PPO agent is not learning

I'm trying to train the model that selects the maximum number in the list of 10 numbers.

For example, I have a list [0, 1, 2, 3, 4, 5, 6, 7, 8, 9].

Given that input, the model is supposed to find the highest number, which is 9 in that case.

I have the following reward/penalty rules:

+10 if the model's answer was correct.
-1 if the model's answer was wrong.

I let my model play that game, and the accuracy is always around 10%, which is the same as just using a complete random picking.

What am I doing wrong?

Here is my code:

import random

import torch
import torch.nn as nn
from tensordict import TensorDict
from tensordict.nn import TensorDictModule, InteractionType
from torch import optim
from torch.distributions import Categorical
from torchrl.modules import ProbabilisticActor, ValueOperator
from torchrl.objectives import ClipPPOLoss
from torchrl.objectives.value.functional import generalized_advantage_estimate


def main():
    seed = 3
    torch.manual_seed(seed)

    # Find the maximum number in the list of 10 numbers.
    policy_network = nn.Sequential(
        nn.Linear(10, 64),
        nn.ReLU(),
        nn.Linear(64, 10)
    )
    policy_module = TensorDictModule(
        module=policy_network,
        in_keys=["numbers"],
        out_keys=["logits"]
    )
    actor = ProbabilisticActor(
        module=policy_module,
        in_keys=["logits"],
        out_keys=["action"],
        distribution_class=Categorical,
        default_interaction_type=InteractionType.RANDOM,
        return_log_prob=True
    )
    value_network = nn.Sequential(
        nn.Linear(10, 64),
        nn.ReLU(),
        nn.Linear(64, 1)
    )
    value_operator = ValueOperator(
        module=value_network,
        in_keys=["numbers"],
        out_keys=["value"]
    )
    loss_module = ClipPPOLoss(
        actor_network=actor,
        critic_network=value_operator
    )
    loss_module.set_keys(
        advantage="advantage",
        value_target="value_target",
        value="value",
        action="action",
        sample_log_prob="sample_log_prob"
    )

    # Training

    episode = 0
    max_episode = 1000
    optimizer = optim.Adam(list(policy_network.parameters()) + list(value_network.parameters()))
    number_of_correct_decisions = 0
    while episode < max_episode:
        # Generate a list of 10 random integers.
        numbers = [random.randint(1, 100) for _ in range(10)]
        current_tensor_dict = TensorDict({
            "numbers": torch.FloatTensor(numbers)
        }, batch_size=[])
        actor(current_tensor_dict)
        max_index = current_tensor_dict["action"].item()
        value_operator(current_tensor_dict)
        current_tensor_dict["sample_log_prob"] = current_tensor_dict["sample_log_prob"].detach()
        next_tensor_dict = TensorDict({
            "numbers": torch.FloatTensor(numbers)
        }, batch_size=[])
        value_operator(next_tensor_dict)

        correct_index = numbers.index(max(numbers))

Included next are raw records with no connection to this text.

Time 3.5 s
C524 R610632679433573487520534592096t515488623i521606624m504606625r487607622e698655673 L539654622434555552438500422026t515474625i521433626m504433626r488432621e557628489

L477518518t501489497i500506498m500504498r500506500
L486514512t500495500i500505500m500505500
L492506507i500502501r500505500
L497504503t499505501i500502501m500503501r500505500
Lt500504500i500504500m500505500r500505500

        # Reward/Penalty Rules
        score = 0
        if max_index == correct_index:
            score += 10
            number_of_correct_decisions += 1
        else:
            score -= 1
        reward = torch.FloatTensor([[score]])

        # Note that we need to use batched input and the output will be in batched form.
        advantage, value_target = generalized_advantage_estimate(
            gamma=0.98,
            lmbda=0.95,
            state_value=current_tensor_dict["value"].unsqueeze(0),
            next_state_value=next_tensor_dict["value"].unsqueeze(0),
            reward=reward,
            done=torch.BoolTensor([[1]]),
            terminated=torch.BoolTensor([[1]])
        )
        current_tensor_dict["advantage"] = advantage.squeeze(0)
        current_tensor_dict["value_target"] = value_target.squeeze(0)
        loss_tensor_dict = loss_module(current_tensor_dict)
        loss_critic = loss_tensor_dict["loss_critic"]
        loss_entropy = loss_tensor_dict["loss_entropy"]
        loss_objective = loss_tensor_dict["loss_objective"]
        loss = loss_critic + 0.01 * loss_entropy + loss_objective
        print(
            f"episode: {episode}, score: {score}, numbers: {numbers}, max_num: {numbers[max_index]}")
        loss.backward()
        optimizer.step()
        optimizer.zero_grad()
        episode += 1
    print(f"Accuracy = {number_of_correct_decisions / max_episode}")

main()

Solution

It turns out that the agent did not explore enough before it was optimized.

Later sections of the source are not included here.